No acompanhamento a Carlos Paredes contabilizam-se também inúmeras participações no teatro e cinema, com destaque para as obras teatrais Bodas de Sangue e A Casa de Bernarda Alba, de Federico Garcia Lorca, e, sob a direcção do realizador Paulo Rocha, os filmes Os Verdes Anos (1962) e Mudar de Vida (1966), entre outros.

Ao longo desses anos, desenvolveu outras actividades. Tocou com músicos do Hot Club, fez parte do grupo de músicos do popular programa televisivo Zip-Zip, fundou o Conjunto de Guitarras de Fernando Alvim (1969), com Pedro Caldeira Cabral, António Luís Gomes e Edmundo Silva, e gravou um disco com João Maria Tudela.

Vivia para iluminar a música dos outros – particularmente a de Carlos Paredes. Em quase toda a discografia de Paredes, aliás, quando lhe ouvimos o génio a espraiar-se pelas cordas da guitarra portuguesa, é quase sempre a viola de Fernando Alvim que lhe dá o chão. E lhe adivinha os caminhos.

“Ele não tocava todos os dias da mesma maneira, mas a partir de certa altura comecei a não ter dificuldade em adivinhar a respiração dele”, contou ao PÚBLICO em 2011. E essa, sempre discreta, foi uma das suas mais notáveis qualidades: a de intuir e amparar Paredes, antecipar as fugas e as variações para onde as mãos do guitarrista eram chamadas no momento da execução, em palco ou em estúdio, quando trocava as voltas àquilo que estava previamente ensaiado.

“A maneira de tocar, os acordes, mudava tudo”, comentou o histórico engenheiro de som da Valentim de Carvalho Hugo Ribeiro no livro Os Melhores Álbuns da Música Popular Portuguesa, acrescentando que “o Paredes entusiasmava-se e o Alvim era genial a adivinhar aquilo que ele fazia”.

A capacidade de reagir na hora e de não deixar que a guitarra de Paredes avançasse solitária por fraseados virtuosísticos provinha, na verdade, de uma largueza de linguagens que Fernando Alvim sempre dominou na perfeição e que eram de rara conjugação.
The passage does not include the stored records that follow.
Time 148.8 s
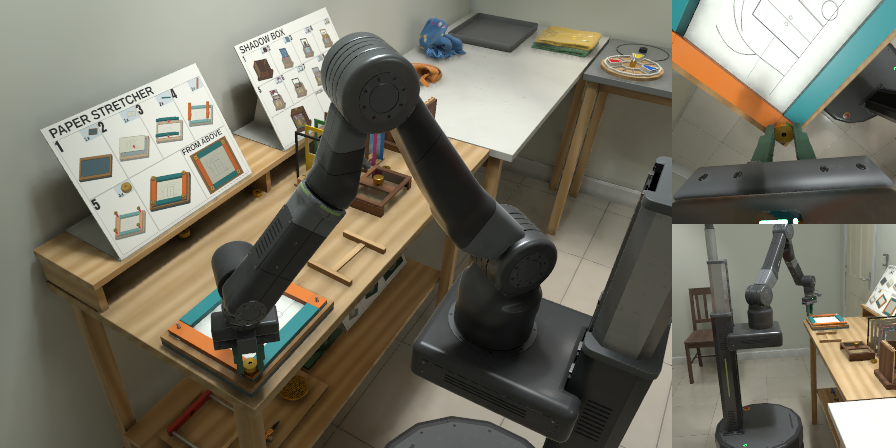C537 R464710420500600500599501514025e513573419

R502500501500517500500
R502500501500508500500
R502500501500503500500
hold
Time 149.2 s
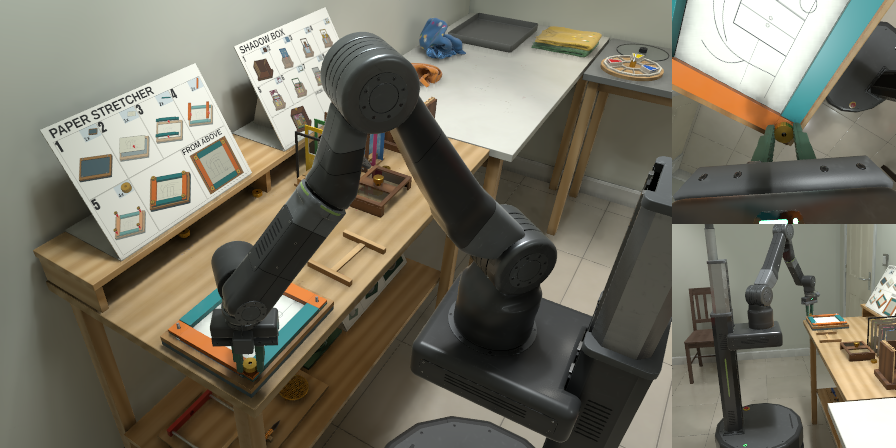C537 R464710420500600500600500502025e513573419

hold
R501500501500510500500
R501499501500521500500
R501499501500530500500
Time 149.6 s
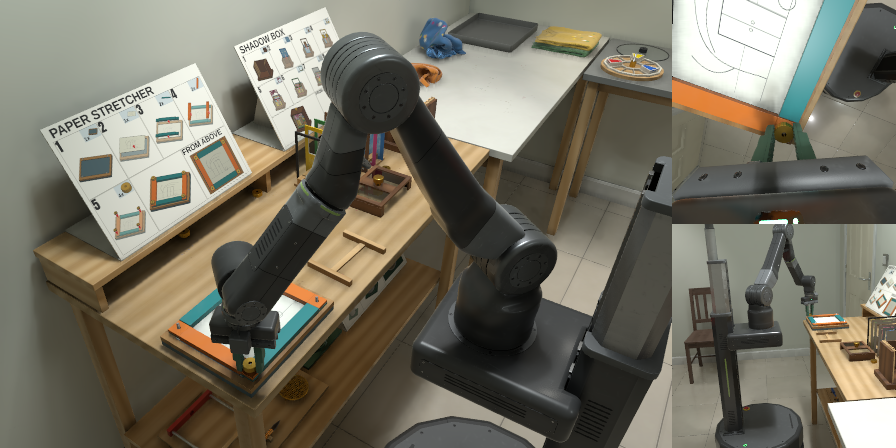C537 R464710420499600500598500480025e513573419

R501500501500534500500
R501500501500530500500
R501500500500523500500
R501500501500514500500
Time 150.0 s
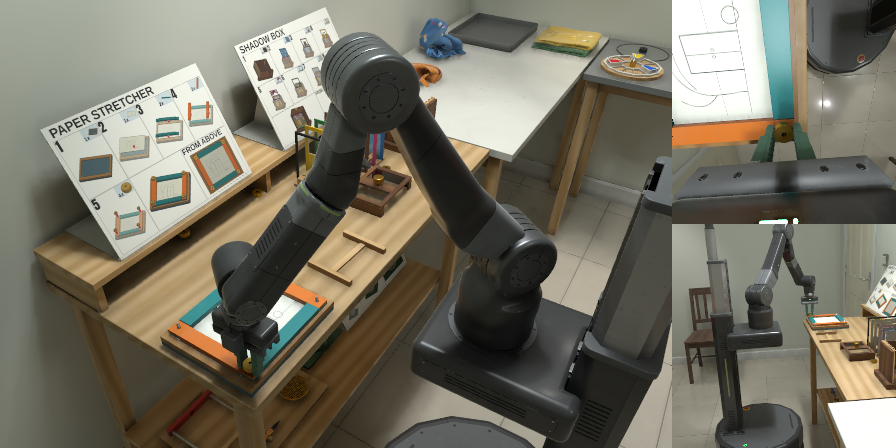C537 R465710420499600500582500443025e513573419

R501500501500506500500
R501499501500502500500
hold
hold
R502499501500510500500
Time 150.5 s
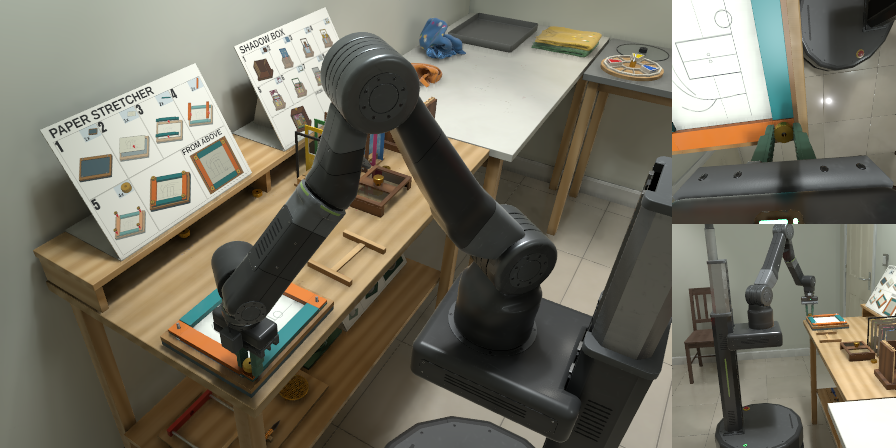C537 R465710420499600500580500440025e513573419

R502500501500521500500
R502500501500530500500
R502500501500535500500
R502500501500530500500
Foi isso que encantou Carlos Paredes, quando, em 1960, ouviu o músico actuar no programa Nova Onda da Emissora Nacional e se surpreendeu com a facilidade com que saltava entre registos de fado, bossa nova, jazz e canção ligeira, abordando todos com uma inequívoca autoridade e um conhecimento profundo de cada género (quando, anos depois, Paredes foi chamado a gravar com o contrabaixista de jazz Charlie Haden, Alvim, que fora frequentador do Hot Clube de Portugal, seria, mais uma vez, o acompanhador inevitável).
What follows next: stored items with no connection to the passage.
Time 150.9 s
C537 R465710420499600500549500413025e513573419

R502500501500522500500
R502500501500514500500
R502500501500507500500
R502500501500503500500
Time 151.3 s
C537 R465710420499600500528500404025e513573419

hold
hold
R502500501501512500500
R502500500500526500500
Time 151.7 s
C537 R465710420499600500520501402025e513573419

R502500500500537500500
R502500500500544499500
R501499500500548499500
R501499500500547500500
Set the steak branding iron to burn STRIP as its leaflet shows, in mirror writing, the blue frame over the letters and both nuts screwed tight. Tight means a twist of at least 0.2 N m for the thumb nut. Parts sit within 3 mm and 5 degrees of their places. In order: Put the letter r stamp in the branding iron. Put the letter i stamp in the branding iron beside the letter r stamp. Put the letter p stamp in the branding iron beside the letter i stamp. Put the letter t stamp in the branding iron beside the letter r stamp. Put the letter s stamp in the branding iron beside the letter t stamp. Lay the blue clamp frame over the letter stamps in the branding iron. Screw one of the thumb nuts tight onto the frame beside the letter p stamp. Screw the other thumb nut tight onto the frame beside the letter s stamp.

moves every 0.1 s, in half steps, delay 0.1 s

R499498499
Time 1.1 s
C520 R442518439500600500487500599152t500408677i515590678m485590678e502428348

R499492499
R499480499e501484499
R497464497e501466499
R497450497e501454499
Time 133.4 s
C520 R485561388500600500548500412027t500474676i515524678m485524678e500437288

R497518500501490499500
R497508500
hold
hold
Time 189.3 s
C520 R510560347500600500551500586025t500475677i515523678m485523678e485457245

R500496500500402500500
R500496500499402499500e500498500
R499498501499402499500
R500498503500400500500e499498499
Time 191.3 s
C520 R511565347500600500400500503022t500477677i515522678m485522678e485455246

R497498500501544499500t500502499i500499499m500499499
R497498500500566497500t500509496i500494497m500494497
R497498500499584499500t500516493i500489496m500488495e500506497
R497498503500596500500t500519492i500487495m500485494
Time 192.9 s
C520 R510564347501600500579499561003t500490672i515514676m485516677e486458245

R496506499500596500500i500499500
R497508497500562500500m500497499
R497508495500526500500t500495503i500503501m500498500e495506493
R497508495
Pouco depois, já Paredes lhe telefonava a desafiá-lo para juntos acompanharem ao vivo a exibição do documentário sobre filigrana Rendas de Metais Preciosos, de Cândido Costa Pinto, no Cinema Império.

Seguiu-se aquilo que se sabe: álbuns que farão sempre parte da História maior da música portuguesa. É dele o espantoso acompanhamento que se ouve nos discos Guitarra Portuguesa, Movimento Perpétuo, Concerto em Frankfurt, Espelho de Sons, Na Corrente e Asas sobre o Mundo, de Paredes, habitualmente nascido de longas conversas telefónicas com o guitarrista. Mas a sua marca encontra-se igualmente em álbuns de Pedro Caldeira Cabral, António Chainho, Janita Salomé e até mais espantosamente nalguns temas de aproximação fadista na discografia do grupo folk-pop Sitiados.
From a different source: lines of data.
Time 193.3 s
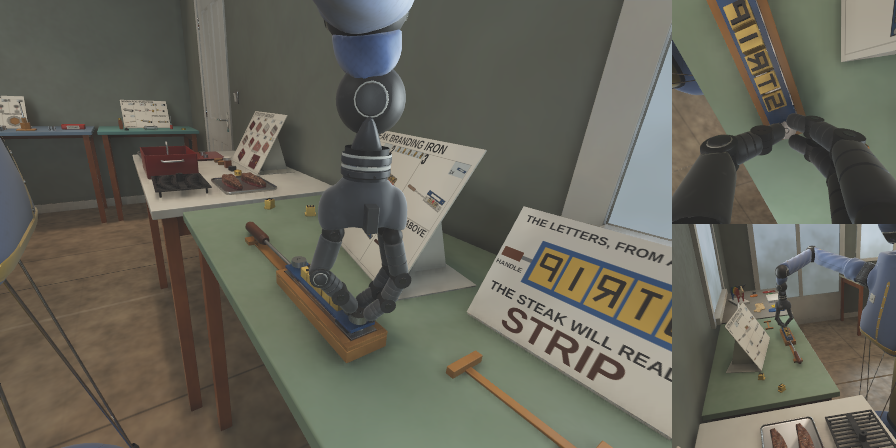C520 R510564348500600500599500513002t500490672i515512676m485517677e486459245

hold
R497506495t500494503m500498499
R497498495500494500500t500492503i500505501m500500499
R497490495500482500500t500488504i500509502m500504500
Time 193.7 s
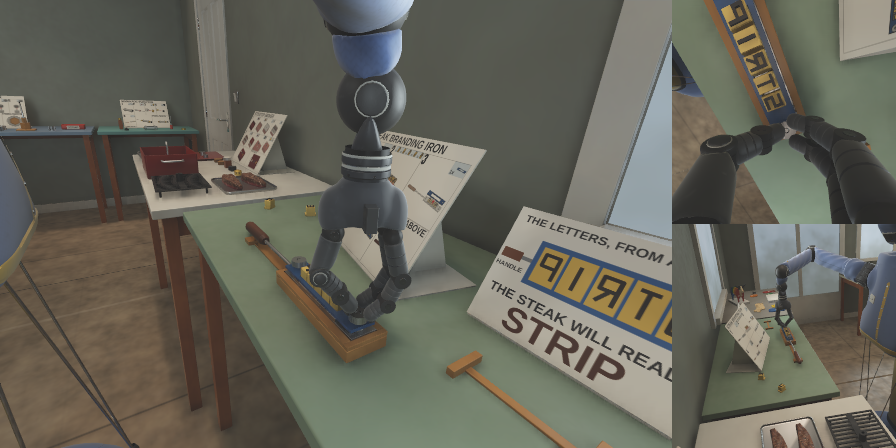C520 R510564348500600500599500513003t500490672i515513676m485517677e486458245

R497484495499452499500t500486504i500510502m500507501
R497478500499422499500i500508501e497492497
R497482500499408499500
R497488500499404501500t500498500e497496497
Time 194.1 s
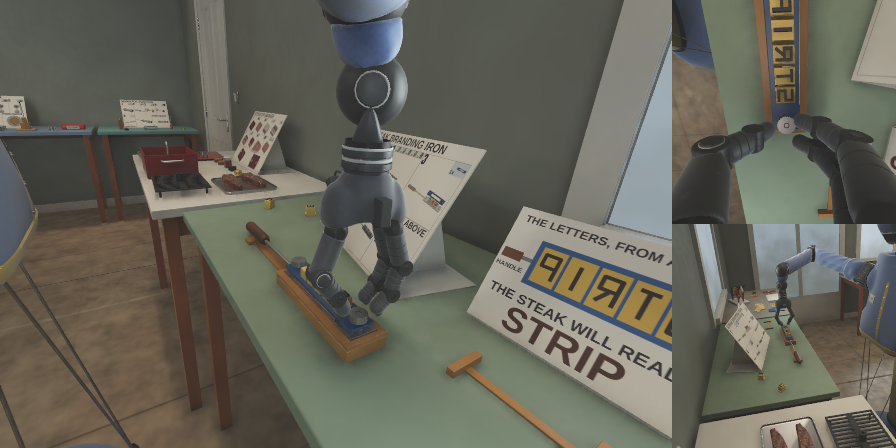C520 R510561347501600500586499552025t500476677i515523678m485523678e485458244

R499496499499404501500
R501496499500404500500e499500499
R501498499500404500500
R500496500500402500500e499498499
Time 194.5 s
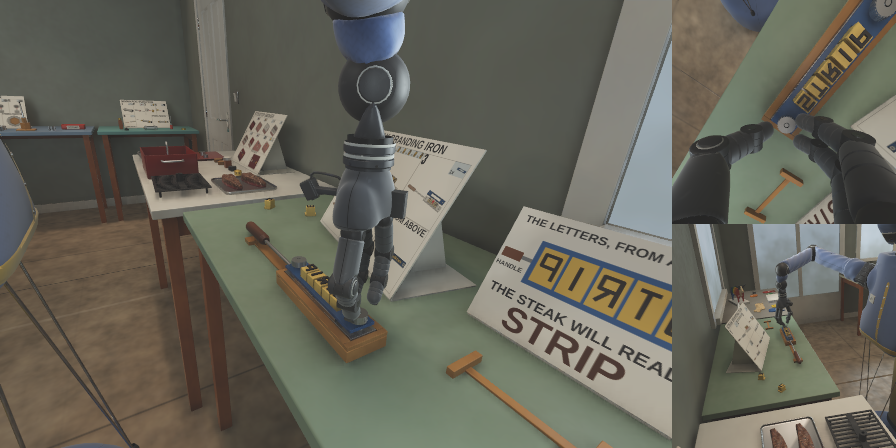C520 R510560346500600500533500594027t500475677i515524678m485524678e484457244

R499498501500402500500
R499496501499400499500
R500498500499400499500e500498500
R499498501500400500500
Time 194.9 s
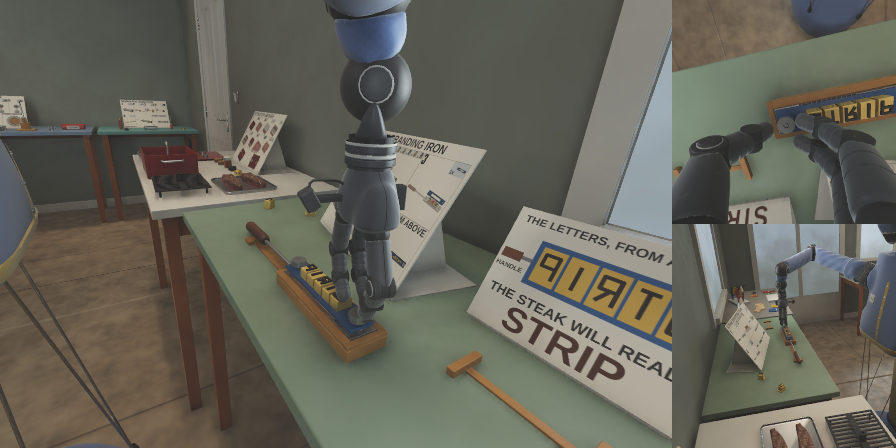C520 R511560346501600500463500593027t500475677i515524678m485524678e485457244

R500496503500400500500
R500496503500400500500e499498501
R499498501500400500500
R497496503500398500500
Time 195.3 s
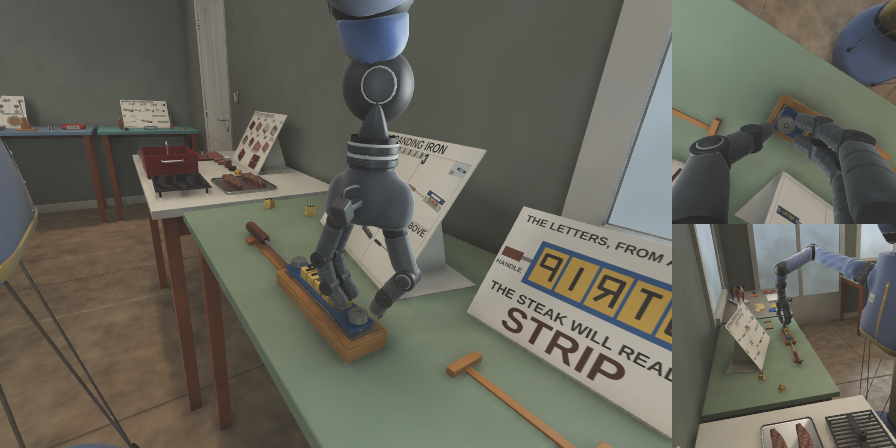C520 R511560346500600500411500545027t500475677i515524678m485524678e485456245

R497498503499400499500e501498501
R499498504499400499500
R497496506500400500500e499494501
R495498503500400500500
Deixou escassa obra em nome próprio. Na década de 1970, o seu Conjunto de Guitarras de Fernando Alvim registou dois EP e um álbum, mas só a edição de Os Fados e as Canções do Alvim, lançado em 2011, revelou a excelência da sua composição plasmada em 35 autorias. Um dos guitarristas chamado a participar no disco seria Ricardo Parreira, que em 2007 assinara a sua própria homenagem ao violista com o álbum Nas Veias de Uma Guitarra – Tributo a Fernando Alvim. Mais recentemente, em 2013, também a jornalista Margarida Mercês de Mello deixaria o registo da sua admiração pelo músico com a autoria do documentário para a RTP Azul Alvim.

Talvez a postura discreta de Fernando Alvim seja especialmente bem exemplificada no episódio, em 1964, em que no regresso de uma actuação em Grândola, no banco de trás de um carro em que seguia também Carlos Paredes, assistiu a José Afonso a trautear pela primeira vez uma melodia que se havia de chamar Grândola, Vila Morena.

Em muitos momentos definidores da música portuguesa, Fernando Alvim esteve lá com uma mestria ímpar, sem buscar o protagonismo e sem reclamar uma atenção amplamente merecida. Mas já era altura de todos o sabermos e não deixarmos o seu nome na sombra.